“ Head straight into the waves and paddle hard”, my husband Dave shouted at me. We were kayaking down the Nam Khan River near Luang Prabang in Laos. The day before in the office of the eco-tour company that organized our kayaking adventure I deliberately requested we take the trip labeled ‘easy’. I wasn’t interested in any white water rapid shooting. I just wanted to see the Laotian countryside from a river perspective.
The first part of our trip was deceptively calm and placid. The scenery was as interesting as I had hoped. Rounded rocks covered with lush green foliage and neatly terraced farm fields lined the river. Little boys were jumping into the water for their morning bath. Women in large straw hats were wading up to their waists holding bamboo cages they were using as fish traps. Along the shore huge horned water buffalo were cooling off in shallow pools.

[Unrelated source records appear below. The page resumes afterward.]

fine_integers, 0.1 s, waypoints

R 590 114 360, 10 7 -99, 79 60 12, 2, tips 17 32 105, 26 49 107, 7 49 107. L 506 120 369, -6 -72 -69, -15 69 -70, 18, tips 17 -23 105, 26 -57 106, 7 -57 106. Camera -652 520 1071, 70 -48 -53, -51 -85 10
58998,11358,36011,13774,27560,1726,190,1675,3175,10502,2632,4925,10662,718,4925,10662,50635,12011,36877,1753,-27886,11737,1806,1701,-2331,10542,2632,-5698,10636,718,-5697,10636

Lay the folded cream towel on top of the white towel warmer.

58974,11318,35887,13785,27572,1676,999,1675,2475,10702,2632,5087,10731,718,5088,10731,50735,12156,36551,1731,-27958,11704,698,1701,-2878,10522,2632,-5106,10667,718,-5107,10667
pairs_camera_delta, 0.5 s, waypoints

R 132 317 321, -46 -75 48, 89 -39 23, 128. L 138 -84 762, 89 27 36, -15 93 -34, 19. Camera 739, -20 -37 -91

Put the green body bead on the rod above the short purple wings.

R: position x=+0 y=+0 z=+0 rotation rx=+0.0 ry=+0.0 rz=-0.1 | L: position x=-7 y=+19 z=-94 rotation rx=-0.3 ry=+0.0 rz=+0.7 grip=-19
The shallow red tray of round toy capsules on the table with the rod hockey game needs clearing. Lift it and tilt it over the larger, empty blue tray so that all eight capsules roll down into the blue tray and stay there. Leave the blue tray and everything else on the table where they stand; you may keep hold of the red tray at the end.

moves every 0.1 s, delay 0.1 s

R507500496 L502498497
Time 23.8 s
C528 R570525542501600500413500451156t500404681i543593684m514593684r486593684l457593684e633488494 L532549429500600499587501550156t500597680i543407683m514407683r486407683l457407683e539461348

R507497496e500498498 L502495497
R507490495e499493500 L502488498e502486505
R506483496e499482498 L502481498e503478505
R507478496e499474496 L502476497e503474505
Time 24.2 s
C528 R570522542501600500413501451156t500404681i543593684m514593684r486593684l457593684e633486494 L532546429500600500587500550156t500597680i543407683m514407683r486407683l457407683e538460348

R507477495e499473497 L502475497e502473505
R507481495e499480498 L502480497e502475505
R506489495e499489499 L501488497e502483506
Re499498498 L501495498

Our first stop was the Tad Se waterfalls. It was the rainy season so the falls were running high and hard. A white watery torrent raged around leafy trees, across large rocky boulders and washed over bamboo bridges. Our guides took us to a beautiful pool at the base of the falls where the water was clear and cool. Sweaty from kayaking in the blazing heat we jumped in. If you stood just under a place where the water was gushing over the rocks it was like having a shower, the powerful spray pummeled your body like a strong masseuse.
Our guides had brought along lunch. There was oily sticky rice rich with vegetables and spices that we ate with our fingers. We were ravenous after our paddling and swimming and washed down the meal quickly with water and large bottles of Beer Lao, the local brew that some say is the most delicious in Asia. For dessert there were small Laotian grown bananas.
We left the waterfall in pouring rain that lasted for almost an hour. I was drenched in seconds but it was a lovely reprieve from the humidity. The only time I was slightly nervous was when a couple of bolts of lightning forked down not far from us accompanied by ear-splitting thunder. Just as the sun broke through the clouds we reached a set of rapids. The guides had warned us they were coming but I was sure they were joking. The seething eddies and high white- capped waves in front of us were certainly no joke. I was in the front of the kayak and as we hit the first wave, muddy water washed over me and right into my mouth stifling my screams. My husband Dave shouted at me to “paddle hard and head straight into the waves”. Galvanized by fear I obeyed orders. It only took a few minutes for us to clear the rapids. We looked back to see that two British ladies who were also on our tour hadn’t been as fortunate. Their kayak had tipped and they were floundering in the water. Our guides had jumped in to rescue them and their belongings.
We were more prepared for the next sets of rapids and after two more hours of paddling we arrived at our destination. We still had a long slippery trek up the high muddy riverbank in the blistering heat but I was just happy to be back on land.